I could create on my own computer a form that contains a textarea named gender and any other necessary elements in order to pass whatever other validation the server-side script is performing. I set the form’s action attribute to point to the site’s form.php script, even though the form is loaded from my own computer. Into that textarea, I enter ‘;DROP DATABASE users;. This turns the query into INSERT INTO users (…, gender, …) VALUES (…, '';DROP DATABASE users;', …). The theory is that the initial apostrophe I used terminates the query, making it syntactically invalid, and then the DROP DATABASE users; query gets executed instead. Not good. In this particular case, that security hole would be easily closed by actually verifying that gender has a value of M or F, not assuming it does just because your HTML form is written that way.

This is just one example that’s easy enough to both do and undo. But I want to stress that assumptions don’t just create security holes for malicious people to exploit, they also create pits for your site’s users to fall into, thereby making your site less usable or entirely unusable. I’ve certainly been to many sites where I had no idea what was expected of me (from a user interface perspective) or what I needed to do to continue using the site. In short, assumptions were being made on the front and end that I wasn’t privy to.

So, your assignment, should you choose to accept it, is to revisit a legacy script or piece of code you’ve written and see what, if any, assumptions you’ve made. Because you never know when some idiot is driving down the wrong way of a one-way street!

Book Giveaway => “PHP and MySQL for Dynamic Web Sites: Visual QuickPro Guide” (4th Edition)

You must be subscribed to the newsletter to qualify for the book giveaway.

Larry Ullman’s Book News => “PHP and MySQL for Dynamic Web Sites” (4th Edition) and “Modern JavaScript”

I’m pleased to say that on Friday, September 9th, I received my hardcopies of the latest edition of “PHP and MySQL for Dynamic Web Sites: Visual QuickPro Guide”. This would suggest that the book should be available for purchase, or in bookstores, now or very soon. For details about the book, please see its corresponding pages. I’ve also created a new forum for this edition. Thanks to everyone for their interest in the book!

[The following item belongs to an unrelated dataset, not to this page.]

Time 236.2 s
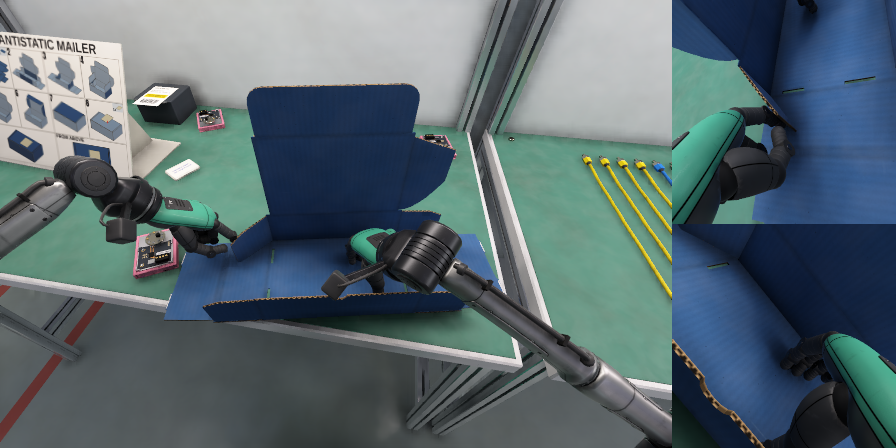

I’m also pleased to say that I’ve officially begun writing my next book, “Modern JavaScript: Develop and Design.” The first two chapters are on their way to the editors! The first chapter presents a history of JavaScript in Web development terms, ending with today’s conventions. It’s a short chapter that could have been used as a long introduction, but I think there’s an argument to understanding JavaScript’s history in order to best use it today. Also, you’re likely to run across legacy code, so it’s beneficial to be able to recognize what you should no longer be doing.

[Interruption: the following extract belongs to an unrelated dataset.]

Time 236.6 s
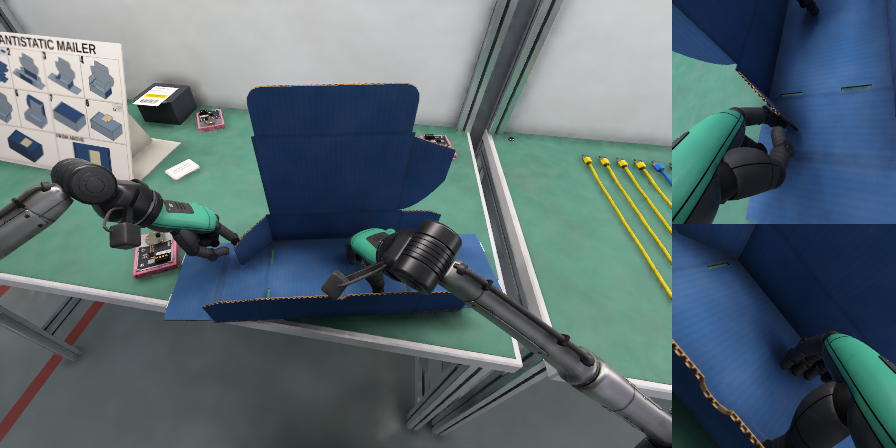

The second chapter covers the importance of the DOCTYPE and then introduces HTML5. I will be using HTML5, in a limited way, in this book for all of the examples. This is partly because HTML5 has some great new form elements that are usable now and partly because HTML5 is clearly the future standard. Next, the chapter discusses key approaches to Web development and JavaScript programming: graceful degradation, progressive enhancement, and unobtrusive JavaScript. If you’re not already using these last two approaches, they’ll change the way you think about Web development and design. The chapter then jumps right into a real-world use of JavaScript—form validation, in order to whet your appetite and provide a sense of what you’re working towards.

After I send off this newsletter, I’ll begin writing Chapter 3. It goes through the “tools of the trade”: browsers, validators, debuggers, Web resources, and so on. And that concludes Part 1 of the book; Part 2 starts teaching JavaScript as a standalone language.

I believe the book will be made available online as I write it, and I’ll post details about that once I have them.